At the age of fourteen he was admitted to the weekly meetings of Roberval, Mersenne, Mydorge, and other French geometricians; from which, ultimately, the French Academy sprung. At sixteen Pascal wrote an essay on conic sections; and in 1641, at the age of eighteen, he constructed the first arithmetical machine, an instrument which, eight years later, he further improved. His correspondence with Fermat about this time shews that he was then turning his attention to analytical geometry and physics. He repeated Torricelli's experiments, by which the pressure of the atmosphere could be estimated as a weight, and he confirmed his theory of the cause of barometrical variations by obtaining at the same instant readings at different altitudes on the hill of Puy-de-Dôme.
In 1650, when in the midst of these researches, Pascal suddenly abandoned his favourite pursuits to study religion, or, as he says in his Pensées , "contemplate the greatness and the misery of man"; and about the same time he persuaded the younger of his two sisters to enter the Port Royal society.
In 1653 he had to administer his father's estate. He now took up his old life again, and made several experiments on the pressure exerted by gases and liquids; it was also about this period that he invented the arithmetical triangle, and together with Fermat created the calculus of probabilities. He was meditating marriage when an accident again turned the current of his thoughts to a religious life. He was driving a four-in-hand on November 23, 1654, when the horses ran away; the two leaders dashed over the parapet of the bridge at Neuilly, and Pascal was saved only by the traces breaking. Always somewhat of a mystic, he considered this a special summons to abandon the world. He wrote an account of the accident on a small piece of parchment, which for the rest of his life he wore next to his heart, to perpetually remind him of his covenant; and shortly moved to Port Royal, where he continued to live until his death in 1662. Constitutionally delicate, he had injured his health by his incessant study; from the age of seventeen or eighteen he suffered from insomnia and acute dyspepsia, and at the time of his death was physically worn out.
His famous Provincial Letters directed against the Jesuits, and his Pensées , were written towards the close of his life, and are the first example of that finished form which is characteristic of the best French literature. The only mathematical work that he produced after retiring to Port Royal was the essay on the cycloid in 1658. He was suffering from sleeplessness and toothache when the idea occurred to him, and to his surprise his teeth immediately ceased to ache. Regarding this as a divine intimation to proceed with the problem, he worked incessantly for eight days at it, and completed a tolerably full account of the geometry of the cycloid.
I now proceed to consider his mathematical works in rather greater detail.

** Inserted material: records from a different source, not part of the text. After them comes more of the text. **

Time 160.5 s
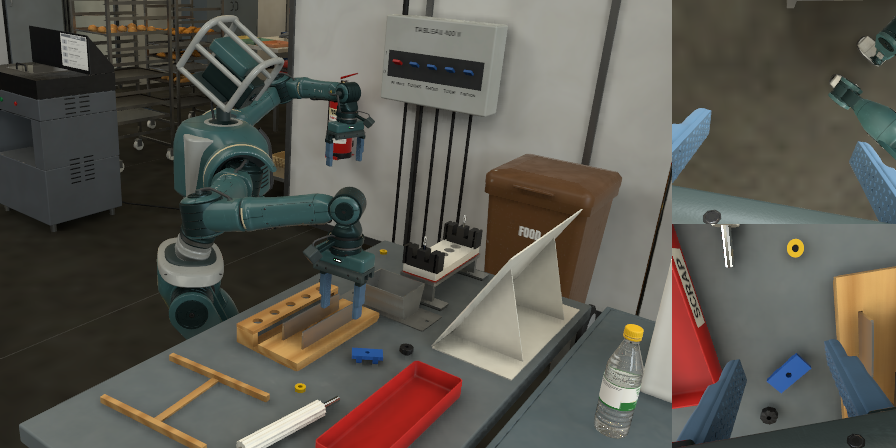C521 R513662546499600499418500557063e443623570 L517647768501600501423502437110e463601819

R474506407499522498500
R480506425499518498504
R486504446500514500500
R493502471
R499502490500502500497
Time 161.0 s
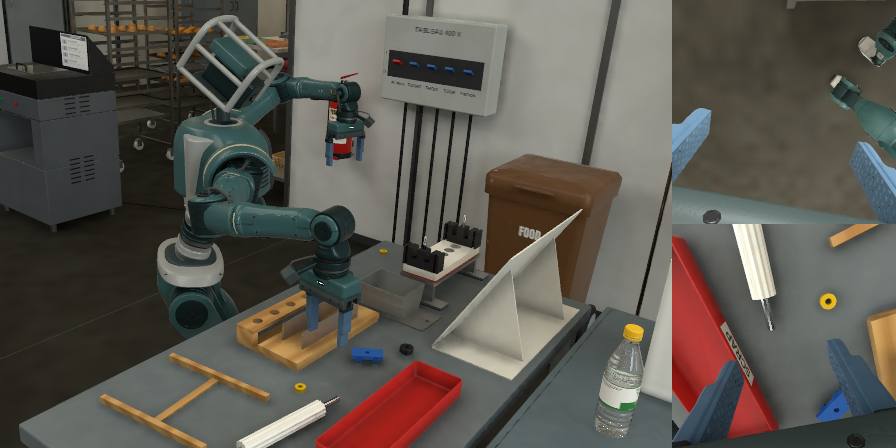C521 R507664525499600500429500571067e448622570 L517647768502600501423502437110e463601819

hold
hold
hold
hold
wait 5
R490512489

His early essay on the geometry of conics, written in 1639, but not published till 1779, seems to have been founded on the teaching of Desargues. Two of the results are important as well as interesting. The first of these is the theorem known now as "Pascal's Theorem," namely, that if a hexagon be inscribed in a conic, the points of intersection of the opposite sides will lie in a straight line. The second, which is really due to Desargues, is that if a quadrilateral be inscribed in a conic, and a straight line be drawn cutting the sides taken in order in the points A , B , C , and D , and the conic in P and Q , then
PA . PC : PB . PD = QA . QC : QB . QD .
Pascal employed his arithmetical triangle in 1653, but no account of his method was printed till 1665. The triangle is constructed as in the figure below, each horizontal line being formed form the one above it by making every number in it equal to the sum of those above and to the left of it in the row immediately above it; ex. gr. the fourth number in the fourth line, namely, 20, is equal to 1 + 3 + 6 + 10.
The numbers in each line are what are now called figurate numbers. Those in the first line are called numbers of the first order; those in the second line, natural numbers or numbers of the second order; those in the third line, numbers of the third order, and so on. It is easily shewn that the mth number in the nth row is (m+n-2)! / (m-1)!(n-1)!

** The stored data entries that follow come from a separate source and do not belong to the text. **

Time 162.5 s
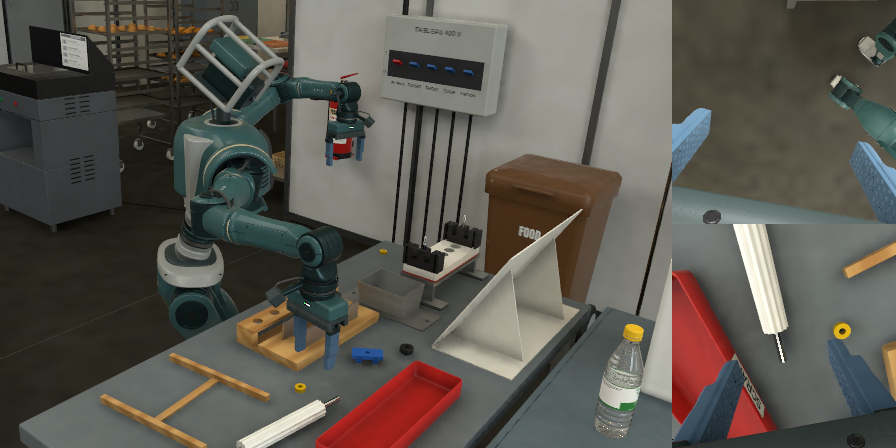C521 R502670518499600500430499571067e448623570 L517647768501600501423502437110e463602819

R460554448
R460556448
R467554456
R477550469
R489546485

Pascal's arithmetical triangle, to any required order, is got by drawing a diagonal downwards from right to left as in the figure. The numbers in any diagonal give the coefficients of the expansion of a binomial; for example, the figures in the fifth diagonal, namely 1, 4, 6, 4, 1, are the coefficients of the expansion ( a + b ) 4 . Pascal used the triangle partly for this purpose, and partly to find the numbers of combinations of m things taken n at a time, which he stated, correctly, to be (n+1)(n+2)(n+3) ... m / (m-n)!

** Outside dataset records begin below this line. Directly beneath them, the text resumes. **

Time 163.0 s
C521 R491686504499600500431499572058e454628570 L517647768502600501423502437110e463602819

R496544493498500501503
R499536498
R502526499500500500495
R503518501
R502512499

Perhaps as a mathematician Pascal is best known in connection with his correspondence with Fermat in 1654 in which he laid down the principles of the theory of probabilities. This correspondence arose from a problem proposed by a gamester, the Chevalier de Méré, to Pascal, who communicated it to Fermat. The problem was this. Two players of equal skill want to leave the table before finishing their game. Their scores and the number of points which constitute the game being given, it is desired to find in what proportion they should divide the stakes. Pascal and Fermat agreed on the answer, but gave different proofs. The following is a translation of Pascal's solution. That of Fermat is given later.
The following is my method for determining the share of each player when, for example, two players play a game of three points and each player has staked 32 pistoles.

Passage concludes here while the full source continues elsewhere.